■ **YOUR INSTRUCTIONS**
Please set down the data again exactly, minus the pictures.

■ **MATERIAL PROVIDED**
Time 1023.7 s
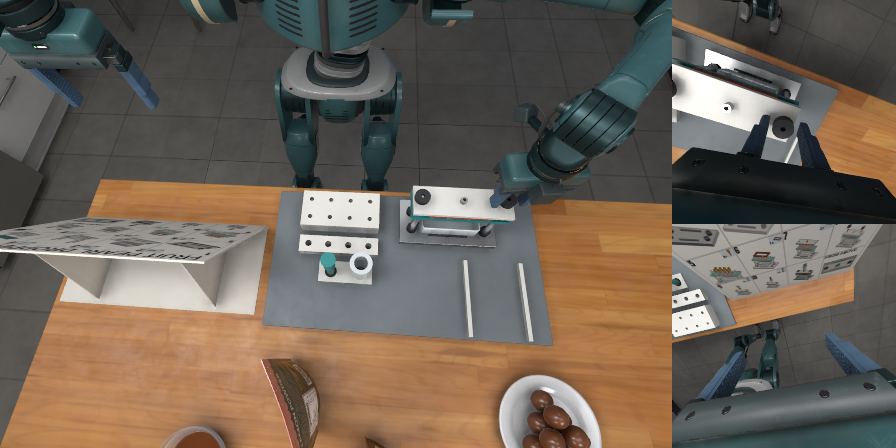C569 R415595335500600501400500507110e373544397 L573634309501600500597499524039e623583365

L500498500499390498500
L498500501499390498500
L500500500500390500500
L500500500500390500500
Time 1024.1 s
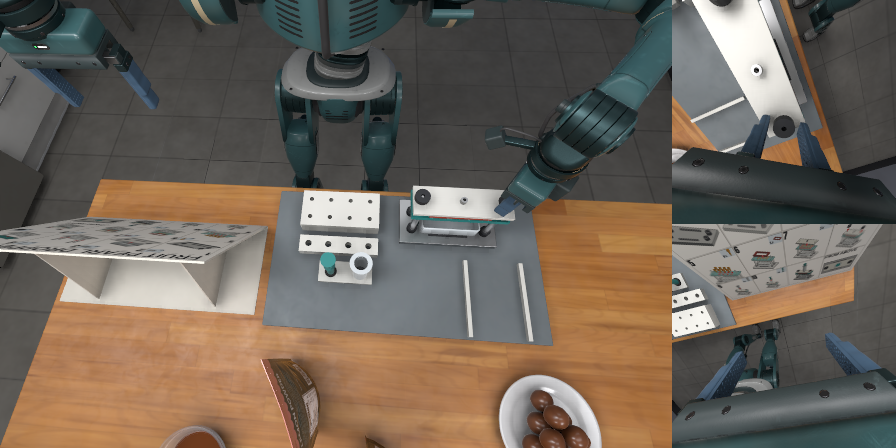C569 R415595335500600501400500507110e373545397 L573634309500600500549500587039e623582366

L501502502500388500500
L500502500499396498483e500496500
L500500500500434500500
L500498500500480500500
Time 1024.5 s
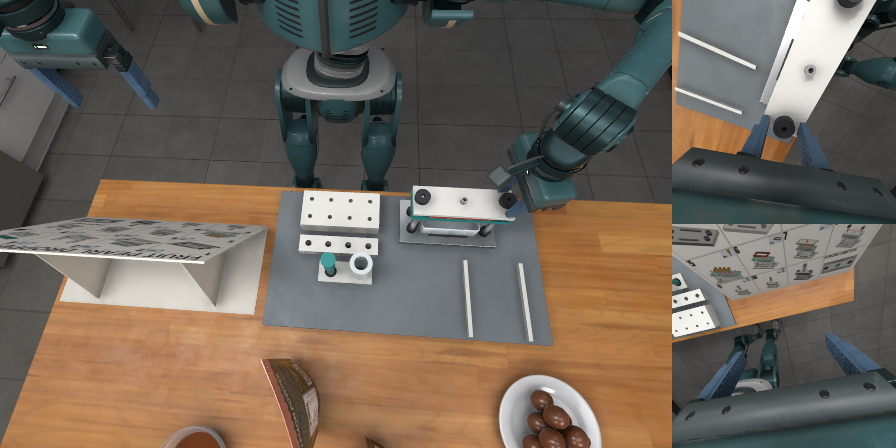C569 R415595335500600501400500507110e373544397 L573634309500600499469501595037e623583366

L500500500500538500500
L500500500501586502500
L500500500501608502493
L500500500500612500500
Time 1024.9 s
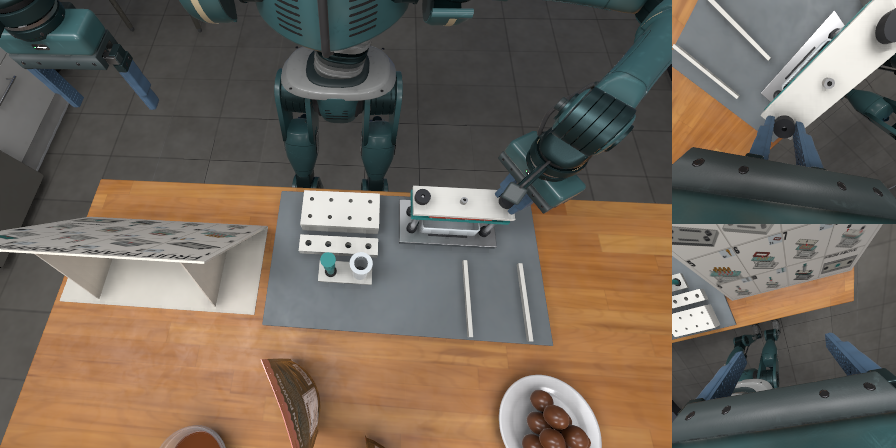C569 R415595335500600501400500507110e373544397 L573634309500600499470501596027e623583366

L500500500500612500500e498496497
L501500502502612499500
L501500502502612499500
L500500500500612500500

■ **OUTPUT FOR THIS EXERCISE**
Time 1023.7 s
C569 R415595335500600501400500507110e373544397 L573634309501600500597499524039e623583365

L500498500499390498500
L498500501499390498500
L500500500500390500500
L500500500500390500500
Time 1024.1 s
C569 R415595335500600501400500507110e373545397 L573634309500600500549500587039e623582366

L501502502500388500500
L500502500499396498483e500496500
L500500500500434500500
L500498500500480500500
Time 1024.5 s
C569 R415595335500600501400500507110e373544397 L573634309500600499469501595037e623583366

L500500500500538500500
L500500500501586502500
L500500500501608502493
L500500500500612500500
Time 1024.9 s
C569 R415595335500600501400500507110e373544397 L573634309500600499470501596027e623583366

L500500500500612500500e498496497
L501500502502612499500
L501500502502612499500
L500500500500612500500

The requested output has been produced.